So what are the common denominators of making a double hundred? It basically has got to come from within. Batsmen who make multiple double hundreds have a hunger like no other. A burning desire to just bat and bat.

I asked Clarke what was the answer and he said: ''Don't change your tempo, just cash in on bad balls!'' Clarke also said he hated sitting on his backside watching others bat.

Clarke also mentioned that he didn't get bored when batting. These guys seem to like their own company when batting. Players such as Don Bradman, Virender Sehwag, Sachin Tendulkar, Brian Lara, Kumar Sangakkara, Javed Miandad and Marvan Atapattu have seemed to be in their own world. They also had more gears than others. In other words, they can score rapidly when required, which is vital.

All batsmen have routines, but great players have magnificent powers of concentration and know when to switch on and off when required. They zone in when new balls are taken or when it's close to an end of a session. I call it ''crease management''. They know how to conserve energy and when to concentrate really hard.

If you want to make 200, then you better have the fundamentals in place. First, you better be fit, physically and mentally. Making a double tends to take more than seven hours of batting, so be ready for the long haul. People also think that if you have made a double century, you must have just smashed them. They never look at how good your defence was or how you paced your innings.

Clarke made four doubles in 2012. Those numbers are just unheard of in Test cricket. So how did he do it? Yes, he needs skill, but he is super fit and plays equally well off the front and back foot. And that's where the magic answer lies.

Coaches and bowlers are very shrewd these days. Technology and video libraries are great tools used by coaches, captains and bowlers. They know your hitting zones and areas where you are not so good. Basically, they know how to shut you down if you are only dominant in certain areas.

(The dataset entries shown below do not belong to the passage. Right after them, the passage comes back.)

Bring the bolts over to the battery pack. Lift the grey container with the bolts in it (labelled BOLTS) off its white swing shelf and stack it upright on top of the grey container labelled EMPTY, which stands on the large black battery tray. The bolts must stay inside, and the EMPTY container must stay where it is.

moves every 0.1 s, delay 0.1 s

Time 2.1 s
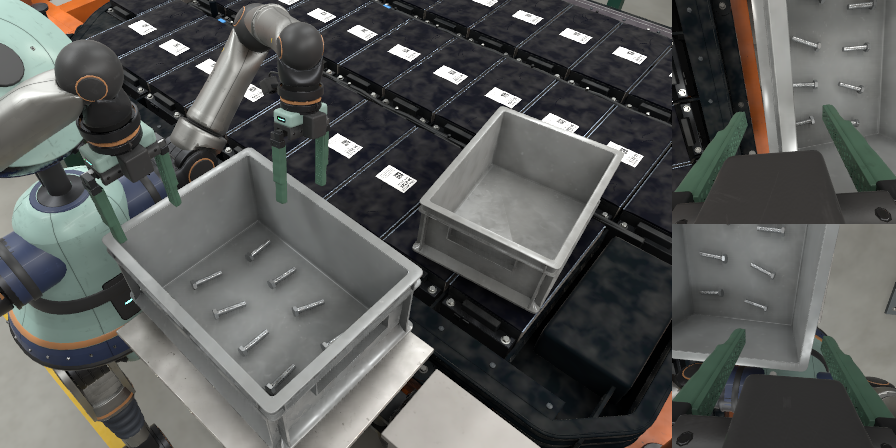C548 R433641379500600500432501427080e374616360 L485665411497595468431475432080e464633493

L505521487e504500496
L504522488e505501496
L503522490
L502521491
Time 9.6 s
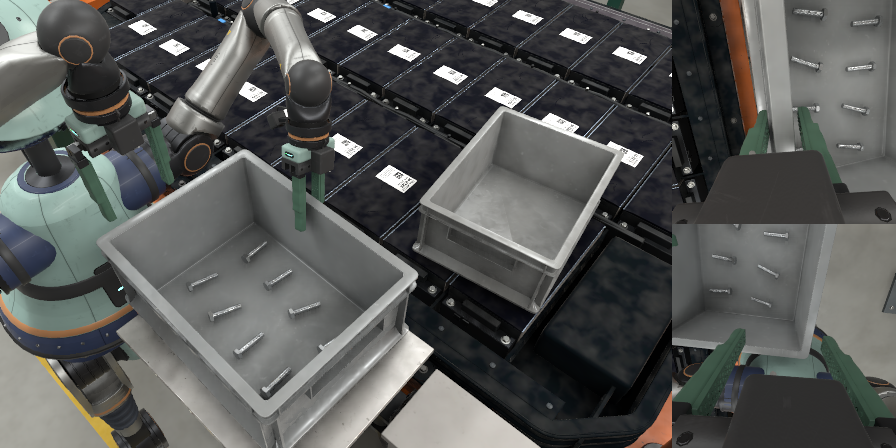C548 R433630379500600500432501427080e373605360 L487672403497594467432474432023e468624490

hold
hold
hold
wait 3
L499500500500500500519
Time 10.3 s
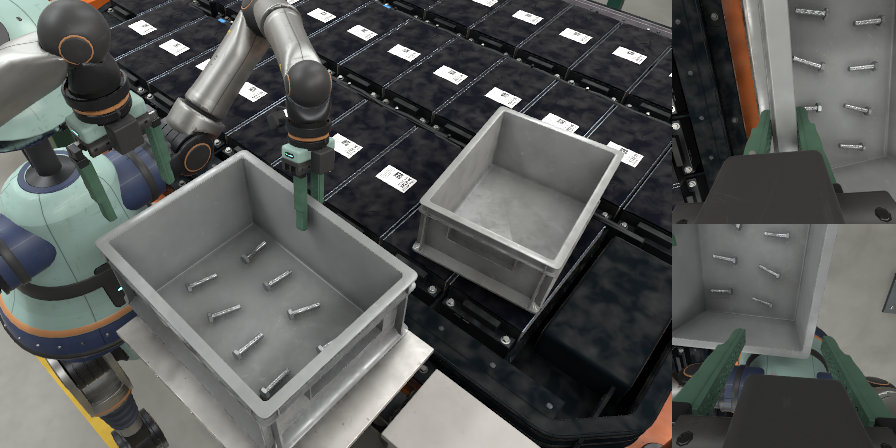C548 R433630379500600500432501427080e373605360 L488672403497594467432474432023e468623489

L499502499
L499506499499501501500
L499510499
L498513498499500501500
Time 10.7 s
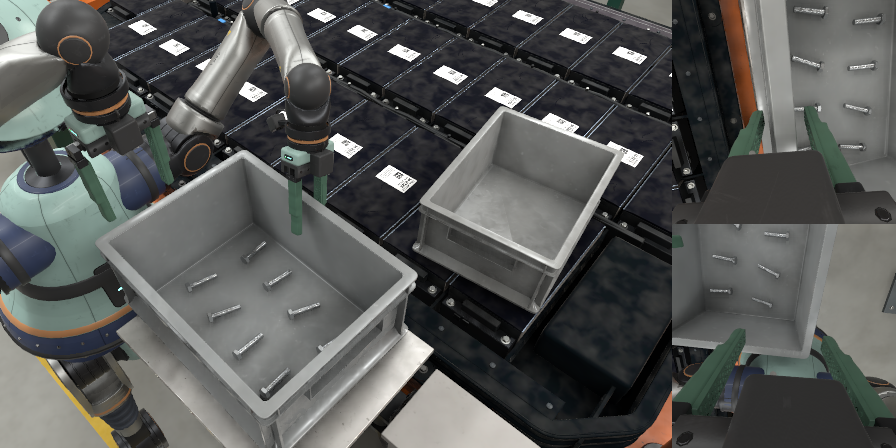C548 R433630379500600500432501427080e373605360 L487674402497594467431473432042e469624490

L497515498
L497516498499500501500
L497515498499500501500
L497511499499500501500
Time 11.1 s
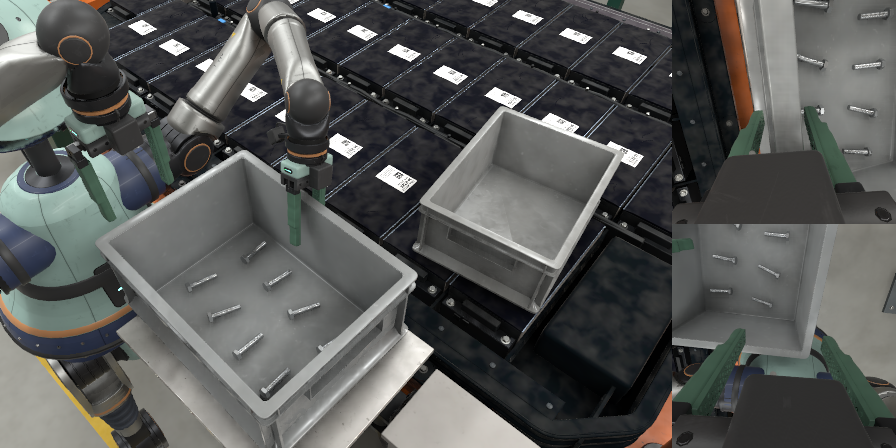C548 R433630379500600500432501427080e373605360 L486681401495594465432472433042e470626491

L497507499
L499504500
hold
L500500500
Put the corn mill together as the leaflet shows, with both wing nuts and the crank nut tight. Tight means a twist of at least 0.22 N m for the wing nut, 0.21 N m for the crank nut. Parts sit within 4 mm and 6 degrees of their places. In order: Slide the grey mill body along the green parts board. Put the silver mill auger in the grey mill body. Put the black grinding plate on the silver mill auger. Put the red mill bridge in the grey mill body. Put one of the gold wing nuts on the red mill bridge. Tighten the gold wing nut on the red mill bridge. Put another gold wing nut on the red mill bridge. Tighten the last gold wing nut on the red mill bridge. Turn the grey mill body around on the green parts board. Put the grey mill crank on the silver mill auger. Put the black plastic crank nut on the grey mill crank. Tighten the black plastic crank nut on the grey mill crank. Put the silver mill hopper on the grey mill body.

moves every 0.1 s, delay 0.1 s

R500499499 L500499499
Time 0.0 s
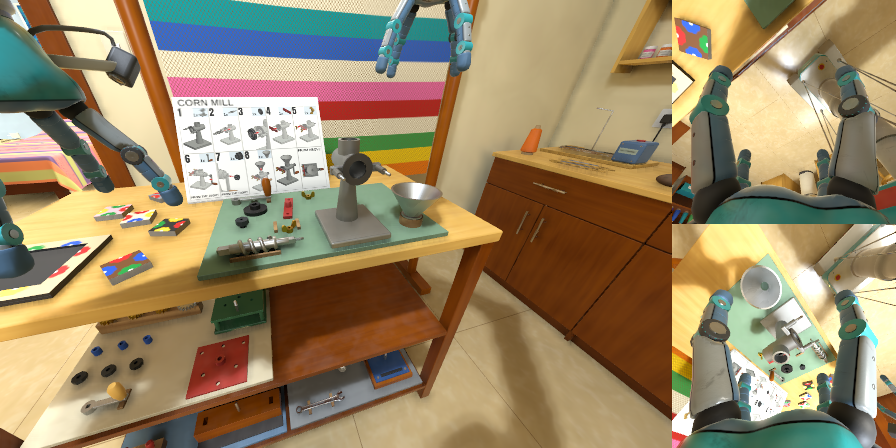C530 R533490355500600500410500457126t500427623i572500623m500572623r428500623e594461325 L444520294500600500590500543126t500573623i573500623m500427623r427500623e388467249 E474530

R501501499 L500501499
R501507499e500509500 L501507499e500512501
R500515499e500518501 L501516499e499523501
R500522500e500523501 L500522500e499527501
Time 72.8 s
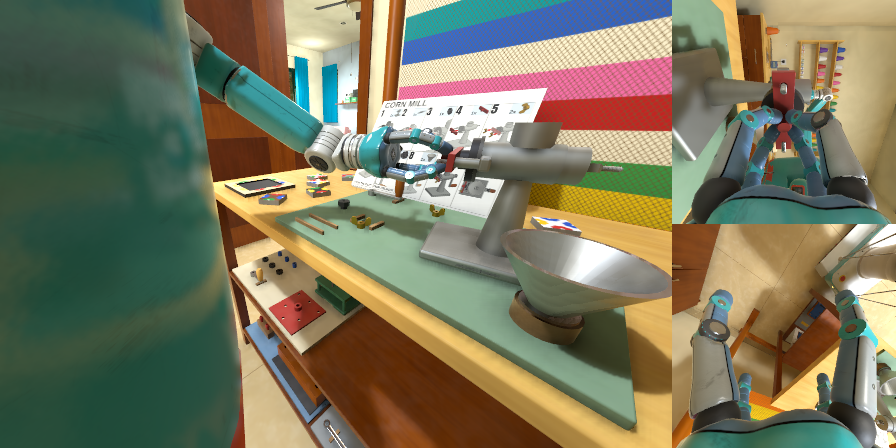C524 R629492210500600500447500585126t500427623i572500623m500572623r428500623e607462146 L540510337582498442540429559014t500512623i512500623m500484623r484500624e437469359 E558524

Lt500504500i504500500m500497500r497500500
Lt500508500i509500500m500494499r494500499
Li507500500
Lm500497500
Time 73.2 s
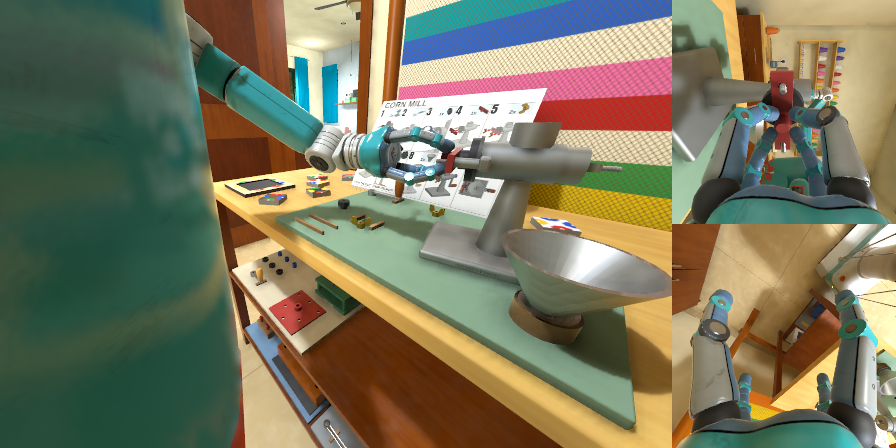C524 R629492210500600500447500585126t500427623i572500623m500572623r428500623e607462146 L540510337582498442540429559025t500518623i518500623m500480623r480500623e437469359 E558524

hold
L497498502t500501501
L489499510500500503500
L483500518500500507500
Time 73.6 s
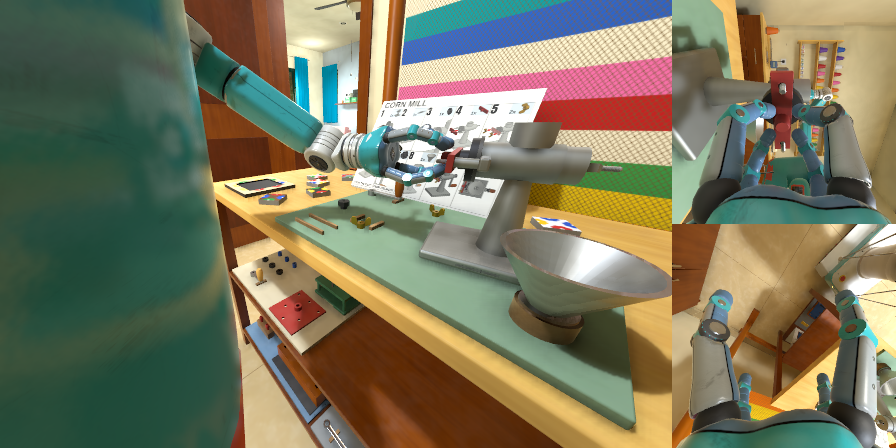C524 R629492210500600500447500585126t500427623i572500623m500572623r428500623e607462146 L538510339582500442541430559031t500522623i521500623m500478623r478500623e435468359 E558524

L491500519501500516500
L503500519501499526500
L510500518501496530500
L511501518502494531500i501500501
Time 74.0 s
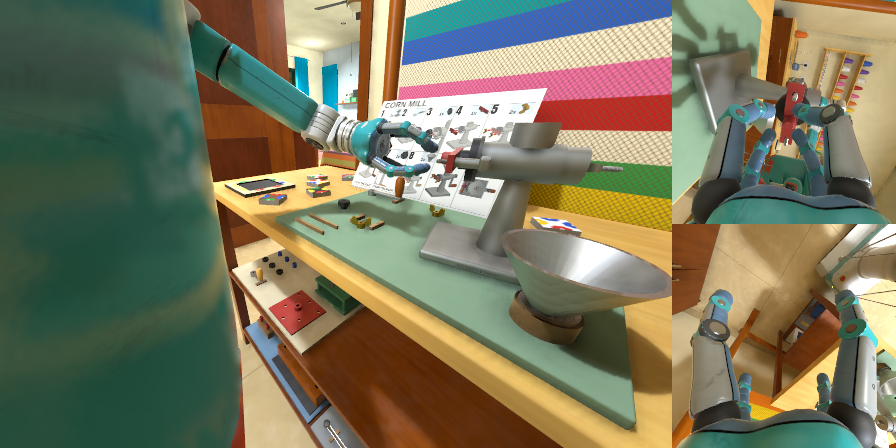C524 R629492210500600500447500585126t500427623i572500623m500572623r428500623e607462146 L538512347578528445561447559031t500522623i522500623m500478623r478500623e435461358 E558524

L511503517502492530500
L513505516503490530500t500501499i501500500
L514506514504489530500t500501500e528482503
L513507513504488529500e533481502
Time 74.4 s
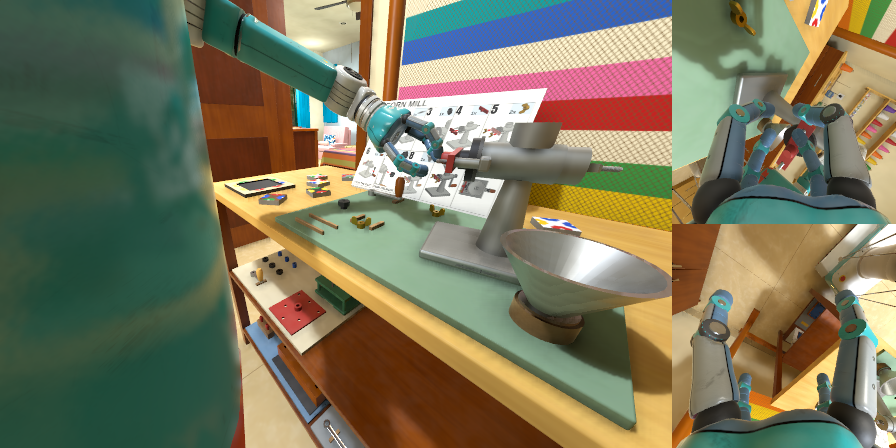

A forgotten clue to why certain batsmen make multiple doubles is that they are surrounded by good batsmen. Interestingly, Lara didn't quite have the batsmen who scored regular 100s to bat around him like others did. Just goes to show what a wonderful player he was.

I have asked many batsmen what were their goals when making big runs. The most common key was to keep your goals small and worry about the now. When reaching 100, you must adjust your goals to 110, then 120 and so on.

I think the major concern for the lack of big scores today is the standards of pitches. No doubt pitches are doctored more and seem to be falling apart on days four and five. The last batsman to make a double in the fourth innings was Nathan Astle in 2002. Hardly anyone is making a hundred in each innings any more. Our last batsman to do that was Phil Hughes in 2009. Most of the pitches in the world today lack the bounce to play lots of shots off the back foot to hurt opposition bowlers and reverse swing slows scoring. Every bowler worth his salt can reverse it now and batsmen haven't properly worked it out yet. Also, the decision review system is claiming a lot of batsmen.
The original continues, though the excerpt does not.